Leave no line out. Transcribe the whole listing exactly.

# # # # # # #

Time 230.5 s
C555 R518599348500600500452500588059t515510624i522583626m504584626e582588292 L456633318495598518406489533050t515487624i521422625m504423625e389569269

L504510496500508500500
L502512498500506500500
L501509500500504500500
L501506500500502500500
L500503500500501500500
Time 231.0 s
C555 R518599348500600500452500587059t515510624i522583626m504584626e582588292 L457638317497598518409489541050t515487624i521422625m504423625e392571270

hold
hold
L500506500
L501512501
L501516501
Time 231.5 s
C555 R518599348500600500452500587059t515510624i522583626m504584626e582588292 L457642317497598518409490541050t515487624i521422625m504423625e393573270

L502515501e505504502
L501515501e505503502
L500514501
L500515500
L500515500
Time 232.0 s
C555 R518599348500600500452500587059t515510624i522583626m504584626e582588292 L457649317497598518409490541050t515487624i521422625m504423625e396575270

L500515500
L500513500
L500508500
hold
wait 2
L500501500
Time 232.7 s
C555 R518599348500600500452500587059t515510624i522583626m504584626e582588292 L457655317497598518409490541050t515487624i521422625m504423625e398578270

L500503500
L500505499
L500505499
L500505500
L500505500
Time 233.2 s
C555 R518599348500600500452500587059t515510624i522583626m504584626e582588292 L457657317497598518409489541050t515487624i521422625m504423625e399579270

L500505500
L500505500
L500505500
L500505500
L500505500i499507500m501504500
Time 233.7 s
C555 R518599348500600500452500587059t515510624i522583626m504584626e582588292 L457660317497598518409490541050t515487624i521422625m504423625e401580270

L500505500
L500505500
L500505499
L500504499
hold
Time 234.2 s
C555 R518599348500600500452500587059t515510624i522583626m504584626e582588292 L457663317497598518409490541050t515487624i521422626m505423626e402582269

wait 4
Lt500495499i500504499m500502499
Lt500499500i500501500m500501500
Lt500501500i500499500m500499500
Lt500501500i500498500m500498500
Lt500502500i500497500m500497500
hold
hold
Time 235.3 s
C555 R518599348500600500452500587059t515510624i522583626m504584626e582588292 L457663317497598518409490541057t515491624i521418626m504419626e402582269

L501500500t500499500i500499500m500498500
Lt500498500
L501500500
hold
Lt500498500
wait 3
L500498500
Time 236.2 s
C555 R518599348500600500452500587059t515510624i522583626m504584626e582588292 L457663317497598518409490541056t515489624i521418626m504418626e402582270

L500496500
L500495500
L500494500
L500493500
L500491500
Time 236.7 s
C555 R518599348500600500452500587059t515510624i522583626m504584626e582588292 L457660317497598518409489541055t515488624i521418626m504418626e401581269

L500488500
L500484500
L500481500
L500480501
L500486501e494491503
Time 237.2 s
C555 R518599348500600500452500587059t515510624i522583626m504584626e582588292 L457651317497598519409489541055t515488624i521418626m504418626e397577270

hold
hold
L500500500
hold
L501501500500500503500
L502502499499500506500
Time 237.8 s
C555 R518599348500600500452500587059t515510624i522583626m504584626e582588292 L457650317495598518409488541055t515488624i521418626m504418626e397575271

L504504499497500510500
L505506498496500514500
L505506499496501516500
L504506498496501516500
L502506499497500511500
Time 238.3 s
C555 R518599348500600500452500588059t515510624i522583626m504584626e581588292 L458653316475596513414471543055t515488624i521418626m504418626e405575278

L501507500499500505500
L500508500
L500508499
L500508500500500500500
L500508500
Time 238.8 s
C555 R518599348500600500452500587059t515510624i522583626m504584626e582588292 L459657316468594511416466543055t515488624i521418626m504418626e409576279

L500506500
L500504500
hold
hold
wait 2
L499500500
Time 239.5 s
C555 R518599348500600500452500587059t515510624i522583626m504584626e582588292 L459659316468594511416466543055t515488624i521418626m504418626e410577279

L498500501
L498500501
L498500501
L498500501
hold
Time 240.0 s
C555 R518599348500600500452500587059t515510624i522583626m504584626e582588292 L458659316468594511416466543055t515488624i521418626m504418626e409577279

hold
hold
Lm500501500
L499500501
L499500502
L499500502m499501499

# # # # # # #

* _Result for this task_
Time 230.5 s
C555 R518599348500600500452500588059t515510624i522583626m504584626e582588292 L456633318495598518406489533050t515487624i521422625m504423625e389569269

L504510496500508500500
L502512498500506500500
L501509500500504500500
L501506500500502500500
L500503500500501500500
Time 231.0 s
C555 R518599348500600500452500587059t515510624i522583626m504584626e582588292 L457638317497598518409489541050t515487624i521422625m504423625e392571270

hold
hold
L500506500
L501512501
L501516501
Time 231.5 s
C555 R518599348500600500452500587059t515510624i522583626m504584626e582588292 L457642317497598518409490541050t515487624i521422625m504423625e393573270

L502515501e505504502
L501515501e505503502
L500514501
L500515500
L500515500
Time 232.0 s
C555 R518599348500600500452500587059t515510624i522583626m504584626e582588292 L457649317497598518409490541050t515487624i521422625m504423625e396575270

L500515500
L500513500
L500508500
hold
wait 2
L500501500
Time 232.7 s
C555 R518599348500600500452500587059t515510624i522583626m504584626e582588292 L457655317497598518409490541050t515487624i521422625m504423625e398578270

L500503500
L500505499
L500505499
L500505500
L500505500
Time 233.2 s
C555 R518599348500600500452500587059t515510624i522583626m504584626e582588292 L457657317497598518409489541050t515487624i521422625m504423625e399579270

L500505500
L500505500
L500505500
L500505500
L500505500i499507500m501504500
Time 233.7 s
C555 R518599348500600500452500587059t515510624i522583626m504584626e582588292 L457660317497598518409490541050t515487624i521422625m504423625e401580270

L500505500
L500505500
L500505499
L500504499
hold
Time 234.2 s
C555 R518599348500600500452500587059t515510624i522583626m504584626e582588292 L457663317497598518409490541050t515487624i521422626m505423626e402582269

wait 4
Lt500495499i500504499m500502499
Lt500499500i500501500m500501500
Lt500501500i500499500m500499500
Lt500501500i500498500m500498500
Lt500502500i500497500m500497500
hold
hold
Time 235.3 s
C555 R518599348500600500452500587059t515510624i522583626m504584626e582588292 L457663317497598518409490541057t515491624i521418626m504419626e402582269

L501500500t500499500i500499500m500498500
Lt500498500
L501500500
hold
Lt500498500
wait 3
L500498500
Time 236.2 s
C555 R518599348500600500452500587059t515510624i522583626m504584626e582588292 L457663317497598518409490541056t515489624i521418626m504418626e402582270

L500496500
L500495500
L500494500
L500493500
L500491500
Time 236.7 s
C555 R518599348500600500452500587059t515510624i522583626m504584626e582588292 L457660317497598518409489541055t515488624i521418626m504418626e401581269

L500488500
L500484500
L500481500
L500480501
L500486501e494491503
Time 237.2 s
C555 R518599348500600500452500587059t515510624i522583626m504584626e582588292 L457651317497598519409489541055t515488624i521418626m504418626e397577270

hold
hold
L500500500
hold
L501501500500500503500
L502502499499500506500
Time 237.8 s
C555 R518599348500600500452500587059t515510624i522583626m504584626e582588292 L457650317495598518409488541055t515488624i521418626m504418626e397575271

L504504499497500510500
L505506498496500514500
L505506499496501516500
L504506498496501516500
L502506499497500511500
Time 238.3 s
C555 R518599348500600500452500588059t515510624i522583626m504584626e581588292 L458653316475596513414471543055t515488624i521418626m504418626e405575278

L501507500499500505500
L500508500
L500508499
L500508500500500500500
L500508500
Time 238.8 s
C555 R518599348500600500452500587059t515510624i522583626m504584626e582588292 L459657316468594511416466543055t515488624i521418626m504418626e409576279

L500506500
L500504500
hold
hold
wait 2
L499500500
Time 239.5 s
C555 R518599348500600500452500587059t515510624i522583626m504584626e582588292 L459659316468594511416466543055t515488624i521418626m504418626e410577279

L498500501
L498500501
L498500501
L498500501
hold
Time 240.0 s
C555 R518599348500600500452500587059t515510624i522583626m504584626e582588292 L458659316468594511416466543055t515488624i521418626m504418626e409577279

hold
hold
Lm500501500
L499500501
L499500502
L499500502m499501499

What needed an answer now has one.